Pour Martin Blachier, médecin de santé publique et dirigeant de Public Health Expertise, la seule façon valable de sortir du confinement serait de « libérer » d'abord les moins de 65 ans, à partir du 15 avril, puis les seniors. Ainsi, les populations les moins vulnérables au virus pourront s'immuniser et protéger les plus fragiles, qui représentent 25 % du total. « Si jamais vous relâchez tout le monde le 30 avril, vous aurez 80.000 morts et une saturation des lits de réanimation. Avec un déconfinement progressif par âges, ce sera 12.000 à 15.000 morts », a-t-il calculé.

D'autres stratégies ont été évoquées, par exemple un confinement alterné - deux semaines à l'arrêt, une semaine de liberté. Les régions les plus sinistrées pourraient mettre plus de temps à se déconfiner.
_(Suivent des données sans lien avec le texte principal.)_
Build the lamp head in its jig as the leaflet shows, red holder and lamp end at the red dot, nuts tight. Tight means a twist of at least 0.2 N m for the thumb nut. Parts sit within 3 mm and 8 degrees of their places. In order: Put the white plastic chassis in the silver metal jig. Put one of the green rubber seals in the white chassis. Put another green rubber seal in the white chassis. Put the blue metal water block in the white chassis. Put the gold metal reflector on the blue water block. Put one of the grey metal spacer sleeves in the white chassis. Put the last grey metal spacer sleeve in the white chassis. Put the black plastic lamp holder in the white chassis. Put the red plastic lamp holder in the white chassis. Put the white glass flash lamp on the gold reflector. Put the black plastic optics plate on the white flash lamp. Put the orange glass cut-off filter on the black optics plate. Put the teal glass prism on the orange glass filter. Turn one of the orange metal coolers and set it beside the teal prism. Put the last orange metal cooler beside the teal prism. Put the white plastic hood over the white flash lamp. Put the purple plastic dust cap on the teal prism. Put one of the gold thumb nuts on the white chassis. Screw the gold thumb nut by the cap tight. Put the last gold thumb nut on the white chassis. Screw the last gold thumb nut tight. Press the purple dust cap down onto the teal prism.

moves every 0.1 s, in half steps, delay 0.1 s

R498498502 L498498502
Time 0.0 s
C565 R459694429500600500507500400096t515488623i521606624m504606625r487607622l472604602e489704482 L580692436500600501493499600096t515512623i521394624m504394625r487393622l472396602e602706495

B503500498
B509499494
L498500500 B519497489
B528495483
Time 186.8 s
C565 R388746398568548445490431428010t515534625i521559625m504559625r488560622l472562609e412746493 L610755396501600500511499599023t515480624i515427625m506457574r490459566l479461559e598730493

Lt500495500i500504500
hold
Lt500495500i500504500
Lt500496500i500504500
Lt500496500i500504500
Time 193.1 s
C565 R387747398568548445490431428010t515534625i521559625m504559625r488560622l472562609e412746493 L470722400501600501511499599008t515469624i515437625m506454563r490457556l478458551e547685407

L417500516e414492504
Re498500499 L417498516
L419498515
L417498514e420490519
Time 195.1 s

Enfin, les réflexions portent sur le dépistage de la population, qui devra être systématisé dans certains lieux - Ehpad, prisons, hôpitaux… - et sur le traçage des personnes susceptibles d'être infectées via les smartphones, qui ne peut pas être rendu obligatoire dans le cadre législatif actuel.

Autant dire que sur le terrain, on n'en est pas là. « Envisager la sortie ? On compte les sacs mortuaires et les chambres froides. De toute façon, on peut anticiper tout ce qu'on veut, c'est toujours plus que ce qu'on croit », soupire un responsable de santé en Ile-de-France, la région la plus touchée par l'épidémie après le Grand Est.

Des scénarios plus noirs que prévu

Selon un document confidentiel réalisé par les services de l'Assistance publique-Hôpitaux de Paris, depuis le 29 mars, la réalité est pire que la projection la plus sombre . Le groupe hospitalier s'attend désormais, au mieux, à ce que l'Ile-de-France atteigne le pic le 6 avril, avec 2.400 patients hospitalisés en détresse respiratoire. « Si la France suit un scénario à l'italienne avec un plateau d'une durée de 10 jours, les besoins en lits seront plus grands, et sur une durée plus longue », précise ce document.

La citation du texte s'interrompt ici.